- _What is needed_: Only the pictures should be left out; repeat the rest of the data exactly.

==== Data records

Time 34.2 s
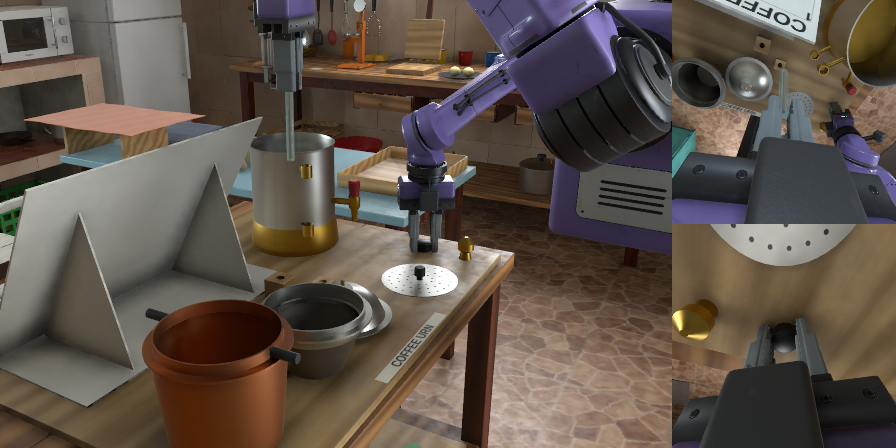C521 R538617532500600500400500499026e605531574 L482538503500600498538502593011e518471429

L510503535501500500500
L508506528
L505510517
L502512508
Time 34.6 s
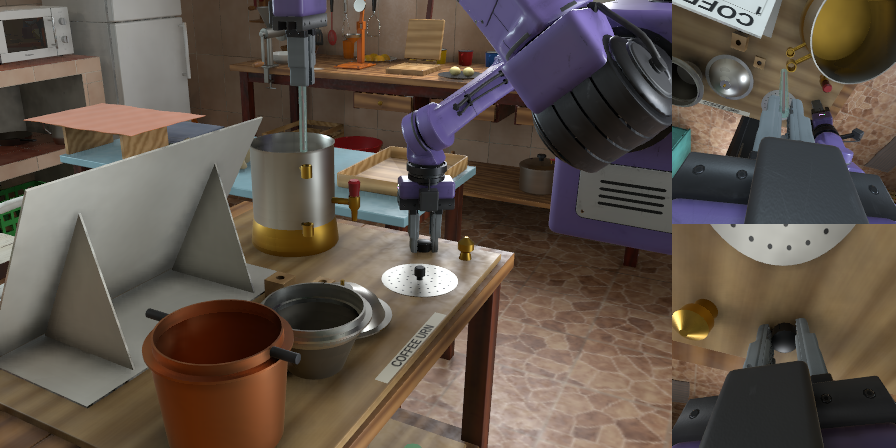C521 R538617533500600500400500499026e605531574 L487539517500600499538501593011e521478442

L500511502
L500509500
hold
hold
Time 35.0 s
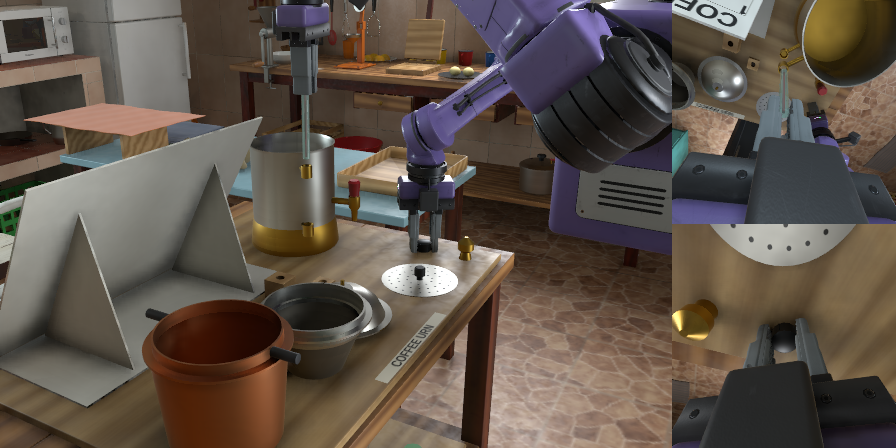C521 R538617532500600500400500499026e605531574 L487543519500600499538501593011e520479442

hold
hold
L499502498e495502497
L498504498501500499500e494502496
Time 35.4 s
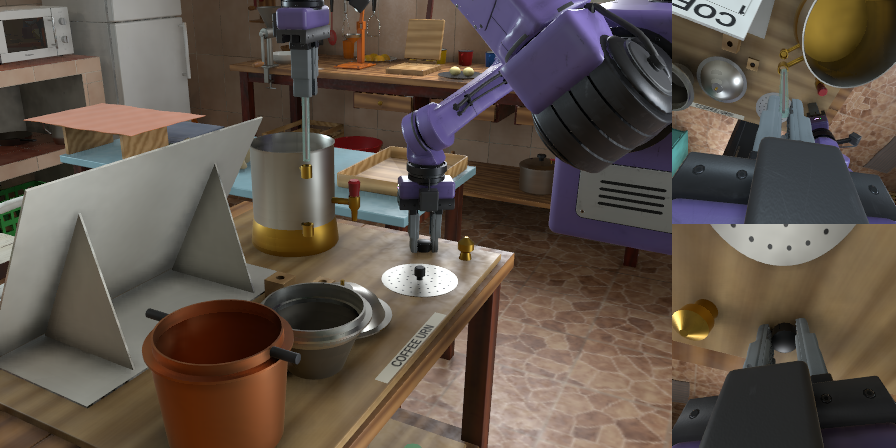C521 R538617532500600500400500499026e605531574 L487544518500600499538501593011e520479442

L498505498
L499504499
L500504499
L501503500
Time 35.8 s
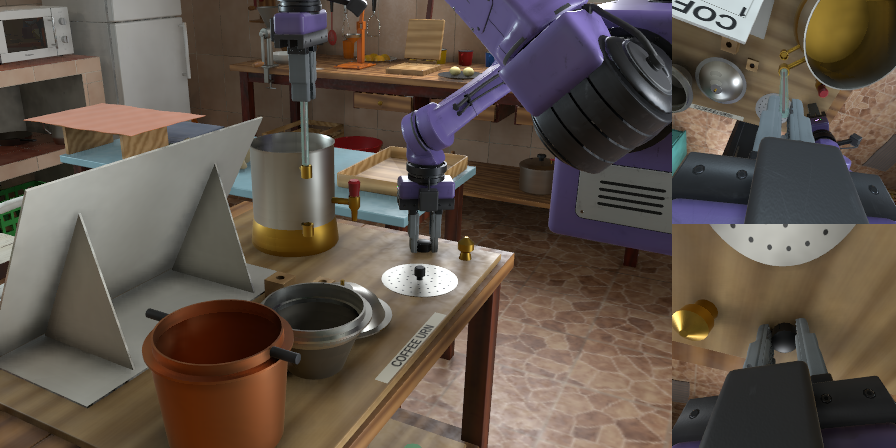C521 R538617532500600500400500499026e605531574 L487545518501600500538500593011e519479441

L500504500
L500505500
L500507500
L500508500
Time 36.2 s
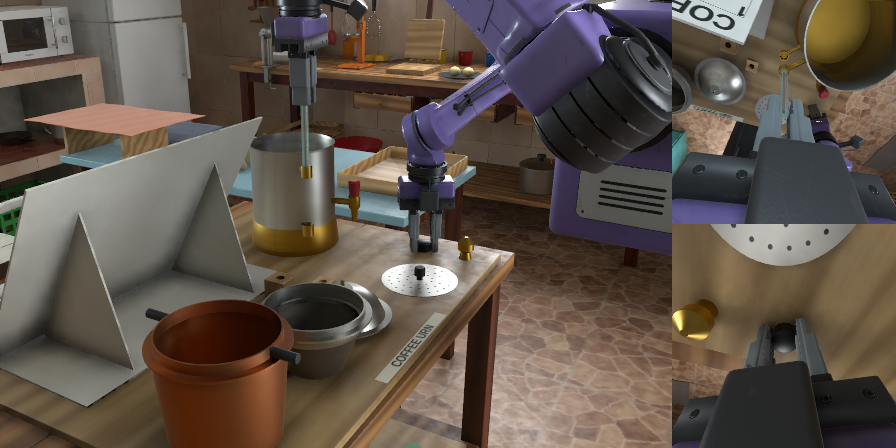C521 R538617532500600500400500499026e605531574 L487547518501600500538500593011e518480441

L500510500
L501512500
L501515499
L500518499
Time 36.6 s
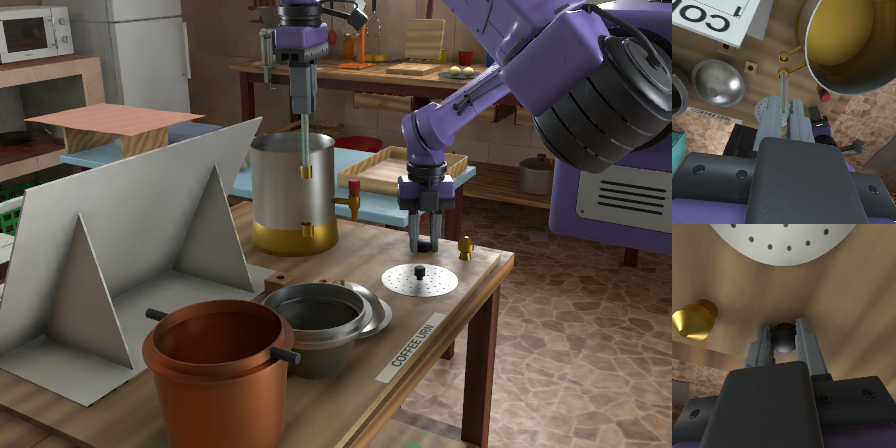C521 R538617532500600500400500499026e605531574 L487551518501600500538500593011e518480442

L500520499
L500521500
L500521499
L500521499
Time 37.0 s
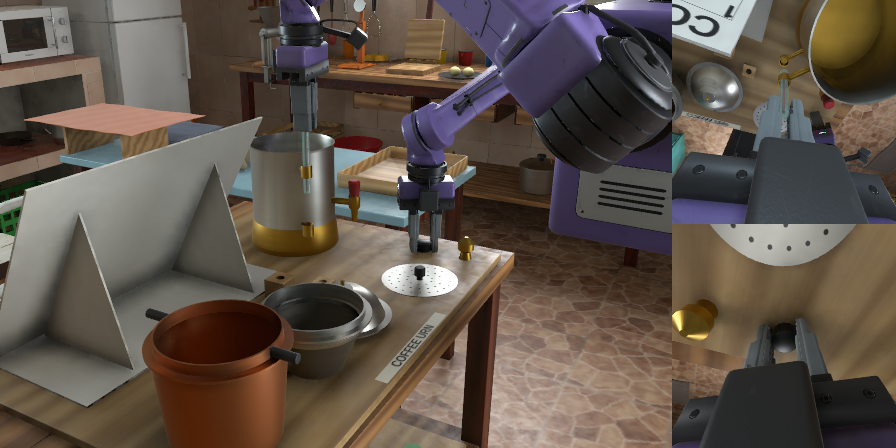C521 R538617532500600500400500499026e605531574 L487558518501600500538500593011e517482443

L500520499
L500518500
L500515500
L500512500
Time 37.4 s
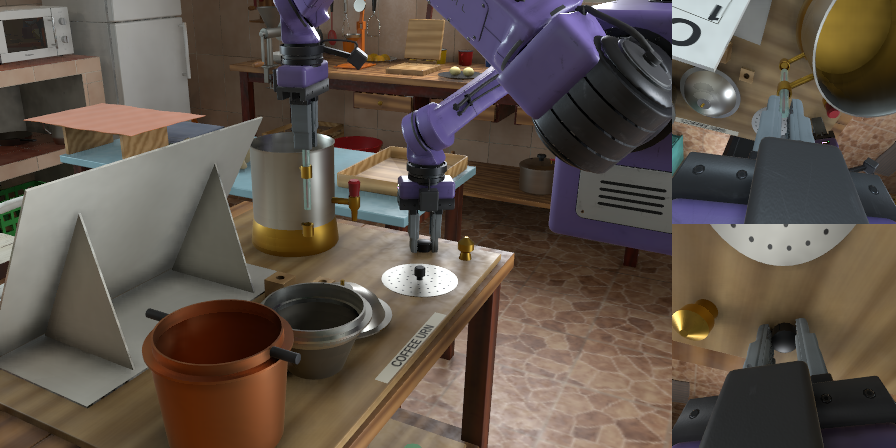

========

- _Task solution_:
Time 34.2 s
C521 R538617532500600500400500499026e605531574 L482538503500600498538502593011e518471429

L510503535501500500500
L508506528
L505510517
L502512508
Time 34.6 s
C521 R538617533500600500400500499026e605531574 L487539517500600499538501593011e521478442

L500511502
L500509500
hold
hold
Time 35.0 s
C521 R538617532500600500400500499026e605531574 L487543519500600499538501593011e520479442

hold
hold
L499502498e495502497
L498504498501500499500e494502496
Time 35.4 s
C521 R538617532500600500400500499026e605531574 L487544518500600499538501593011e520479442

L498505498
L499504499
L500504499
L501503500
Time 35.8 s
C521 R538617532500600500400500499026e605531574 L487545518501600500538500593011e519479441

L500504500
L500505500
L500507500
L500508500
Time 36.2 s
C521 R538617532500600500400500499026e605531574 L487547518501600500538500593011e518480441

L500510500
L501512500
L501515499
L500518499
Time 36.6 s
C521 R538617532500600500400500499026e605531574 L487551518501600500538500593011e518480442

L500520499
L500521500
L500521499
L500521499
Time 37.0 s
C521 R538617532500600500400500499026e605531574 L487558518501600500538500593011e517482443

L500520499
L500518500
L500515500
L500512500
Time 37.4 s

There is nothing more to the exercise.